The site focuses more on price, selection and convenience than suggestions. The company is adding rental distribution centers within existing corporate facilities — the site has six to Netflix's 20 — to speed delivery times.

“Our theory is consistent in the way we run the Walmart.com site. Our customers are focused on ‘Give me the great Wal-Mart deal online,’ said Matt Sevick, Walmart.com's DVD rental manager. “When we've talked to the Wal-Mart customer, their level of comfort with online recommendation engines is low.”

As with Netflix customers, though, Walmart.com renters are more interested in finding obscure titles than brick-and-mortar renters.

“They are pushing more for what's beyond their local video stores,” Sevick said. “The demand is generally fueled by word-of-mouth from friends who saw a film at an art house, or smaller releases, or a published review. Then there are some that are just harder to get. Imax movies have been very popular among our customer base.”

Sellthrough e-tailer Amazon.com splits the difference, with a recommendation engine that offers suggestions and competitive pricing.

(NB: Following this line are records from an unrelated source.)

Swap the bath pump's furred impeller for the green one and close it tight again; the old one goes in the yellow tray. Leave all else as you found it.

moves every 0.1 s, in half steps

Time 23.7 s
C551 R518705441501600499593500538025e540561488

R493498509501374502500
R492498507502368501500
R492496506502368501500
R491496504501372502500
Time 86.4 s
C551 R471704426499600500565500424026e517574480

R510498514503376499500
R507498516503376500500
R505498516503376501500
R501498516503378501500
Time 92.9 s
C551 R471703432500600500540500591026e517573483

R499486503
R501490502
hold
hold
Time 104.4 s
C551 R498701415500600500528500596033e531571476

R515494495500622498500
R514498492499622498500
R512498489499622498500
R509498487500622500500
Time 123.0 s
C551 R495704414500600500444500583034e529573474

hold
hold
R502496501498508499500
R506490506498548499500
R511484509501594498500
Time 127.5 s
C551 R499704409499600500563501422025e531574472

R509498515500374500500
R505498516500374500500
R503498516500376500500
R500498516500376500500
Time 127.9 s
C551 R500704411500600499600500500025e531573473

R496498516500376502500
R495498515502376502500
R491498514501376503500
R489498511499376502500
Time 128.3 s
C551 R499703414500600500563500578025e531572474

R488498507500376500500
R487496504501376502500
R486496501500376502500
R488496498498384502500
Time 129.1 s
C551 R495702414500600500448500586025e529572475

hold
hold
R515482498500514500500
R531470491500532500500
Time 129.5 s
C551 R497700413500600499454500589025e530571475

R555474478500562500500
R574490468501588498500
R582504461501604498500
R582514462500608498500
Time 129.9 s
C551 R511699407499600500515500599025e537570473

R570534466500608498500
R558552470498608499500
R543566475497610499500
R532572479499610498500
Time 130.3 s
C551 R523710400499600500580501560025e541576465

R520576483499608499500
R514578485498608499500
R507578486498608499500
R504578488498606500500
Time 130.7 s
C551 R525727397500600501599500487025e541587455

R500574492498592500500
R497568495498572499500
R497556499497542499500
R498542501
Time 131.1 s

“You can tell from the very prominent placement that the personalization features are very important to our Web site. If you go to the DVD home page, you'll see it right at the top of the page,” said Matt Round, director of personalization for Amazon's Web properties worldwide. “Home page recommendations will not be locked into any category. It's like the corner store, where you come in and the clerk recognizes you and says, ‘I have a new book for you.’

Round would not disclose the mechanics of the engine, but said it uses a customer's purchase history and some unique algorithms.

“We think we have a very strong offering in general. We offer pretty unusual and interesting titles, in part because of the breadth of our catalog,” Round said. “We're not limited to talking about top sellers. We can recommend fly-fishing DVDs for specific rivers in Tennessee.”

Sevick and Round would not discuss user counts, churn rates or conversion rates based on recommendations. Round did note that recommendations within the DVD store are confined to DVD, but recommendations from the home page may cross product categories. Netflix's Hunt, however, offered some insights.

“Compared with Amazon, we think we have made some important improvements because we are dealing explicitly with movies, not with other products like Amazon is doing. Certainly the more constrained area helps,” Hunt said.

“The other thing that helps is we have managed to collect a substantial number of ratings, perhaps a quarter of a billion of ratings,” he added. “We have between two and 10 times as many ratings on our site as [Amazon partner] IMDb does. The volume and the movie specialization would be the strengths.”